Chris, If you run mount, you'll see your cpuset vfs is mounted with the noprefix option. The "modern way" is to mount -t cgroup -o cpuset in which case you'll end up with the "cpuset." prefix on cpuset attributes. David
Hi David, But if you want Torque to work unmodified you shouldn't do that. :-) Breaking userspace is a bad thing so the noprefix behaviour is unlikely to go away - here's a rant from Linus back in March on his attitude to breaking user apps.. https://lkml.org/lkml/2012/3/8/495
I do not use noprefix option, thus ls shows "cpuset." prefixes. There is no such thing as a stable kernel API and there are good reasons for this.

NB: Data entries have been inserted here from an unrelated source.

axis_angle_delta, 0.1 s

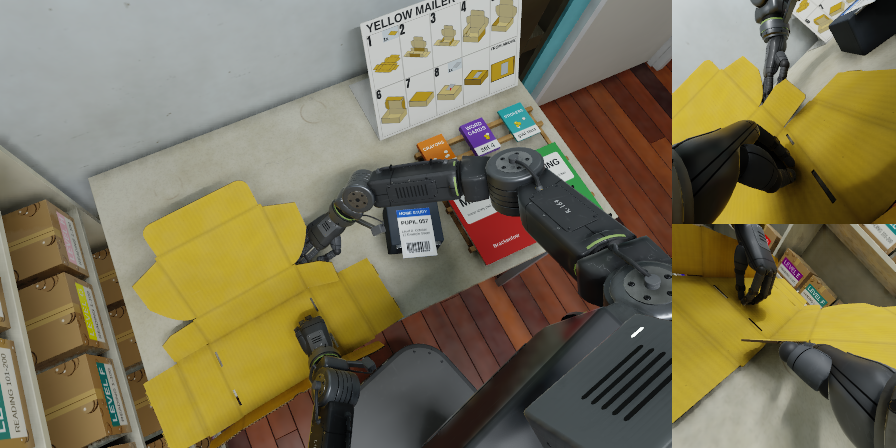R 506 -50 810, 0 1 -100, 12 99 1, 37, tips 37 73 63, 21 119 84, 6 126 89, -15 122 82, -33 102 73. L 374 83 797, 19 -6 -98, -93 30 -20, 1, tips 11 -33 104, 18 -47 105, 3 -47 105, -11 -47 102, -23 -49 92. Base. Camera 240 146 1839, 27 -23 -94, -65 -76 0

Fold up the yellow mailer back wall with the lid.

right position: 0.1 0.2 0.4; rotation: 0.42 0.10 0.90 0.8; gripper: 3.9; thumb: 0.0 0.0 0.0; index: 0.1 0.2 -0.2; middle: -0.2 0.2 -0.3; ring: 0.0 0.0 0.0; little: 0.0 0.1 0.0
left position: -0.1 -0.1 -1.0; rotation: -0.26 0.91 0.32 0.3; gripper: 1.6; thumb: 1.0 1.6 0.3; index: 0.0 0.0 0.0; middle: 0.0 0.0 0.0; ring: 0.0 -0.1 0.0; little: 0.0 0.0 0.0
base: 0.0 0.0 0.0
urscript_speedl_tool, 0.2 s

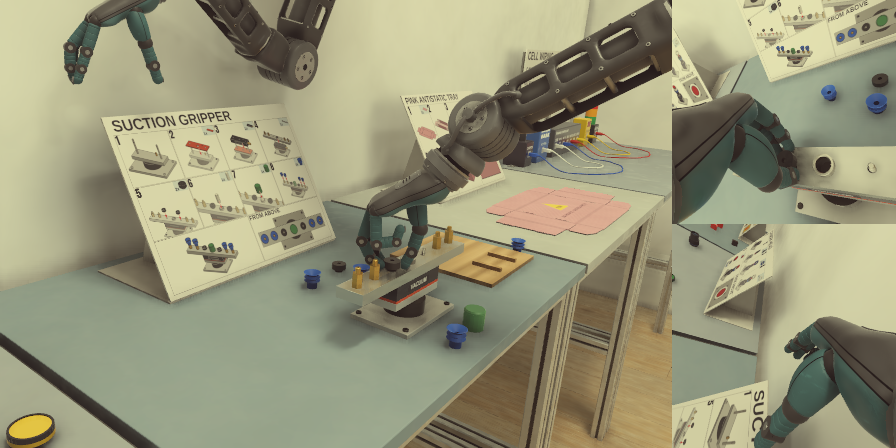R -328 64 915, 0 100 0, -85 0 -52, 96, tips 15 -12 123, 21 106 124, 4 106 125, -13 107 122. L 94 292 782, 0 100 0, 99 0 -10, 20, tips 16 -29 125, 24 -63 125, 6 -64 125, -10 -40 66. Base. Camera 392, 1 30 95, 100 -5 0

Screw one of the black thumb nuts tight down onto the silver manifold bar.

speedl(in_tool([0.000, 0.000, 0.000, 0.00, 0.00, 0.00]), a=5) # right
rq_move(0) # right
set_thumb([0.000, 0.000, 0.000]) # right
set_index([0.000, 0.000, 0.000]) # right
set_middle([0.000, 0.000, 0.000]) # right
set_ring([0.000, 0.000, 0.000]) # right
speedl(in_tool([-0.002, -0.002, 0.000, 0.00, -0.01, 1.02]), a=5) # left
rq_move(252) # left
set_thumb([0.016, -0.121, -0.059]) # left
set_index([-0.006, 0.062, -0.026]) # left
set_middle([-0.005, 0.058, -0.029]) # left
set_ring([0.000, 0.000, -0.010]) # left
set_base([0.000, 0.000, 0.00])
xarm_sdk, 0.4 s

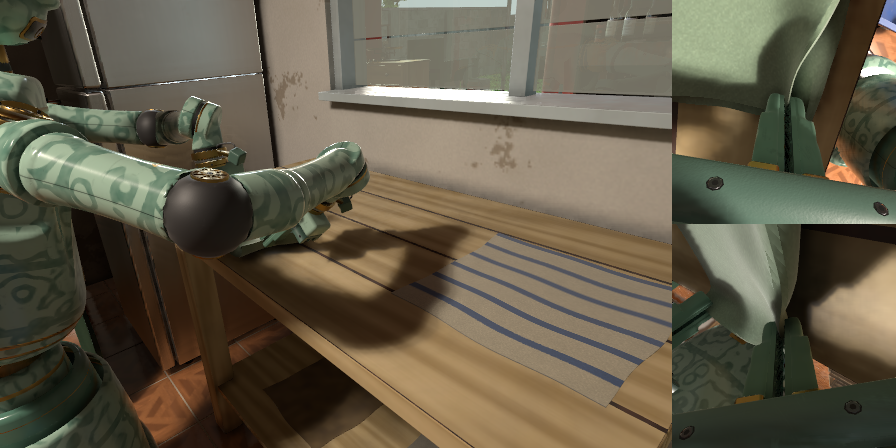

New applications will eventually use modern way of handling things, so torque should adapt as well otherwise conflicts will occur sooner or later. Anyway if you plan to stick to old file names at least for a while, please put somewhere in the documentation, that people should use -o noprefix.
(In reply to comment #4) > I do not use noprefix option, thus ls shows "cpuset." prefixes. Neither do I, and it ls does not show "cpuset." prefixes. The reason is that you already have a cgroup filesystem mounted and I do not. This change in behaviour is since the Linux kernel commit f9ab5b5b0f5be506640321d710b0acd3dca6154a "cgroups: forbid noprefix if mounting more than just cpuset subsystem". I'll try and find some time to report this as a kernel regression to see what their attitude to this is - to me it seems like the sort of ABI behaviour change and consequent user space breakage that Linus hates. > There is no such thing as a stable kernel API and there are good reasons for > this. You are mistaking the *internal* kernel APIs (which are indeed unstable for very good reason) with the external kernel ABIs exposed to user space and which have different rules applied. There has been an attempt to document the level of stability of interfaces in Documentation/ABI directory (see the README for Greg-KH's reasoning), but as far as I can tell the cpuset/cgroup stuff has not been added yet. > New applications will eventually use modern way of handling things, so > torque should adapt as well otherwise conflicts will occur sooner or later. Agreed, but Torque will need to know to cope with both cases dynamically. > Anyway if you plan to stick to old file names at least for a while, please put > somewhere in the documentation, that people should use -o noprefix. Sounds like a good idea, I've just tested that on a RHEL5 system and it didn't complain about not knowing what that meant.